Metadata-Version: 2.1
Name: fastq-filter
Version: 0.1.0
Summary: A fast FASTQ filter progam.
Home-page: https://github.com/lumc/fastq-flter
Author: Leiden University Medical Center
Author-email: sasc@lumc.nl
License: MIT
Keywords: FASTQ filter
Platform: UNKNOWN
Classifier: Programming Language :: Python :: 3 :: Only
Classifier: Programming Language :: Python :: 3
Classifier: Programming Language :: Python :: 3.6
Classifier: Programming Language :: Python :: 3.7
Classifier: Programming Language :: Python :: 3.8
Classifier: Programming Language :: Python :: 3.9
Classifier: License :: OSI Approved :: MIT License
Requires-Python: >=3.6
Description-Content-Type: text/x-rst
License-File: LICENSE

=============
fastq-filter
=============

A fast FASTQ filter program.

Fastq-filter correctly takes into account that quality scores are log scores
when calculating the mean.

Installation
============

For the latest development version

.. code-block::

    pip install git+https://github.com/LUMC/fastq-filter


Quickstart
==========
.. code-block::

    fastq-filter mean_quality:20 my.fastq

This will filter out all fastq files that have a mean quality below 20.
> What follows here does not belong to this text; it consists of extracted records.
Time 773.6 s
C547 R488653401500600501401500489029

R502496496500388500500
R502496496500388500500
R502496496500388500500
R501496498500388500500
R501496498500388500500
Other filters are ``median_quality``, ``min_length`` and ``max_length``.
For more information use: ``fastq-filter --help-filters`` or see the filters
chapter below.

Fastq-filter can also chain filters together:

.. code-block::

    fastq-filter 'min_length:100|mean_quality:20' my.fastq

It is advisible to put the fastest filters (length) before the slower ones
(quality) to optimize performance.

Usage
=====

.. code-block::

    usage: fastq-filter [-h] [--help-filters] [-o OUTPUT] filters input

    positional arguments:
      filters               Filters and arguments. For example: mean_quality:20,
                            for filtering all reads with an average quality below
                            20. Multiple filters can be applied by separating with
                            the | symbol. For example:
                            min_length:100|mean_quality:20. Make sure to use
                            faster filters (length) before slower ones (quality)
                            for optimal performance. Use --help-filters to print
                            all the available filters.
      input                 Input FASTQ file. Compression format automatically
                            detected.

    optional arguments:
      -h, --help            show this help message and exit
      --help-filters        Print all the available filters.
      -o OUTPUT, --output OUTPUT
                            Output FASTQ file. Compression format automatically
                            determined by file extension. Default: stdout.

Filters
=======

============================== ===================================================================================
mean_quality:<quality>         The mean quality of the FASTQ record is equal or above the given quality value.
median_quality:<quality>       The median quality of the FASTQ record is equal or above the given quality value.
min_length:<length>            The length of the sequence in the FASTQ record is at least min_length
max_length:<length>            The length of the sequence in the FASTQ record is at most max_length
============================== ===================================================================================

Optimizations
=============

fastq-filter has used the following optimizations to be fast:

- Filters can be chained together to minimize IO.
- The python filter function is used. Which is a a shorthand for python code
  that would otherwise need to be interpreted.
- The mean and median quality algorithms are implemented in Cython.
- The mean quality algorithm uses a lookup table since there are only 93
  possible phred scores encoded in FASTQ. That saves a lot of power
  calculations to calculate the probabilities.
- The median quality algorithm implements a counting sort, which is really
  fast but not applicable for generic data. Since FASTQ qualities are uniquely
  suited for a counting sort, median calculation can be performed very quickly.
- `dnaio <https://github.com/marcelm/dnaio>`_ is used as FASTQ parser.  This
  parses the FASTQ files with a parser written in Cython.
- `xopen <https://github.com/pycompression/xopen>`_ is used to read and write
  files. This allows for support of gzip compressed files which are opened
  using `python-isal <https://github.com/pycompression/python-isal>`_ which
  reads gzip files 2 times faster and writes gzip files 5 times faster than
  the python ``gzip`` module implementation.